Underlying Data Files:

References

[1] Rosenthal, J. (2025). Statistical Analysis of Winning Streaks in Online Chess. Harvard Data Science Review.
[2] Regan, K. (2024). Cheating Detection and Cognitive Modeling At Chess. University at Buffalo.

Frequently Asked Questions

What did the statistician conclude about Hikaru Nakamura's blitz streak?

Jeffrey Rosenthal's 2025 investigation concluded that the accusations of statistical suspiciousness were mathematically unfounded.

What is Average Centipawn Loss in chess analysis?

Average Centipawn Loss (ACPL) measures how far a player's move deviates from the engine's best move, in hundredths of a pawn. Lower ACPL generally means more accurate play.

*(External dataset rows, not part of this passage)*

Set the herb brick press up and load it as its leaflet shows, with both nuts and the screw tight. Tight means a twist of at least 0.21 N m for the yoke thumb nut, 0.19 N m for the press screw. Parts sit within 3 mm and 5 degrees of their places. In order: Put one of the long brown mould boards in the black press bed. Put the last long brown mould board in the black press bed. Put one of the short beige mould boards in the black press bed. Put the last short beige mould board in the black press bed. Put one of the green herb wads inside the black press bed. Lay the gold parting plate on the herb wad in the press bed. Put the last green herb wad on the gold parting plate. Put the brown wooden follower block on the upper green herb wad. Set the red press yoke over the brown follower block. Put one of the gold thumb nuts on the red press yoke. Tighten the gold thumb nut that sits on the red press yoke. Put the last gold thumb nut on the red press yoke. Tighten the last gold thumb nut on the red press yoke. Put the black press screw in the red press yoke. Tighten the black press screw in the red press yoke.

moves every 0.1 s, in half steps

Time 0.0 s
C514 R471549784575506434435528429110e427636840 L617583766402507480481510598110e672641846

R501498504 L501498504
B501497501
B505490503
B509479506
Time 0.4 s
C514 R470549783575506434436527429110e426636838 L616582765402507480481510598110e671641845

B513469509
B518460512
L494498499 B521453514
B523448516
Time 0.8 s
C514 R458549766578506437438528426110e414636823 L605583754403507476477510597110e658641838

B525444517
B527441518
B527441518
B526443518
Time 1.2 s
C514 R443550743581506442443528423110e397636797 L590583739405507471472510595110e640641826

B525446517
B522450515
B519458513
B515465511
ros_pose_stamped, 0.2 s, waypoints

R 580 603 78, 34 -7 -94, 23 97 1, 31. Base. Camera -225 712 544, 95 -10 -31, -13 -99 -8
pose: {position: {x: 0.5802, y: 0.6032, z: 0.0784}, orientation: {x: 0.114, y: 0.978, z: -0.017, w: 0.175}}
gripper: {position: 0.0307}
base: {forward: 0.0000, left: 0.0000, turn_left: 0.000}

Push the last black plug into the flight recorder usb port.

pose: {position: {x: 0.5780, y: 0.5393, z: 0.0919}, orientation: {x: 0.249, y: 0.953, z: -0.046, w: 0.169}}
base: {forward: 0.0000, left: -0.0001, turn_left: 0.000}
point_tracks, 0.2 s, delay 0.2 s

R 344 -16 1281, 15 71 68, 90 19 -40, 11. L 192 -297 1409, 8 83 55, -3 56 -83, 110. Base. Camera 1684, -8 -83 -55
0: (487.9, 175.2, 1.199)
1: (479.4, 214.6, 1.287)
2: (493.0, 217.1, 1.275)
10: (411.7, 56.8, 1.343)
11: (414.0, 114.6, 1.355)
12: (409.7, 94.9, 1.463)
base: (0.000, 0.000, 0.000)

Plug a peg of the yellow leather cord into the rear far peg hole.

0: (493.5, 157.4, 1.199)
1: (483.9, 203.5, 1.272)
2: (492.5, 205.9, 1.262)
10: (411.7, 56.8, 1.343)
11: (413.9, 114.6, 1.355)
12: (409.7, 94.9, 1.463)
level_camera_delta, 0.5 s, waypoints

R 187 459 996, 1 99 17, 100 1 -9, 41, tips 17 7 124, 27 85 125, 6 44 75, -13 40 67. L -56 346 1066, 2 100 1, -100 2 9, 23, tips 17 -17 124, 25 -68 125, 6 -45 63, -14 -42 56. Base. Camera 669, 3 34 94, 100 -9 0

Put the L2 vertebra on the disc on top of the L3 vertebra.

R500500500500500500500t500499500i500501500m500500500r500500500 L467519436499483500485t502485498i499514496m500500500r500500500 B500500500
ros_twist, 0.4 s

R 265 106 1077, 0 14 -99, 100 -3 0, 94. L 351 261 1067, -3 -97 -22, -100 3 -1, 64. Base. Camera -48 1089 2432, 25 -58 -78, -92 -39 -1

How do statisticians detect suspicious chess performance?

They compare move quality, blunder rates, and streak probabilities against expected patterns for a player's rating level. Unusual consistency alone is not enough to prove cheating.

How many games were analyzed in the study?

The article says the analysis used over 425,000 Lichess blitz games, plus a targeted sample of 377 games across different rating bands.

Why do rating bands matter in chess performance analysis?

Rating bands help show how move quality and blunder rates change from beginner to elite levels. This makes it easier to compare a player's performance against realistic expectations.

What is the difference between a great streak and statistically suspicious play?

A great streak can happen when a strong player performs at a very high level for a short period. Statistically suspicious play usually requires patterns that are unlikely even after accounting for rating, game volume, and normal variance.

Can engine analysis alone prove cheating in blitz chess?

No. Engine-like accuracy can raise questions, but it must be interpreted alongside statistical context, rating level, and game patterns before drawing conclusions.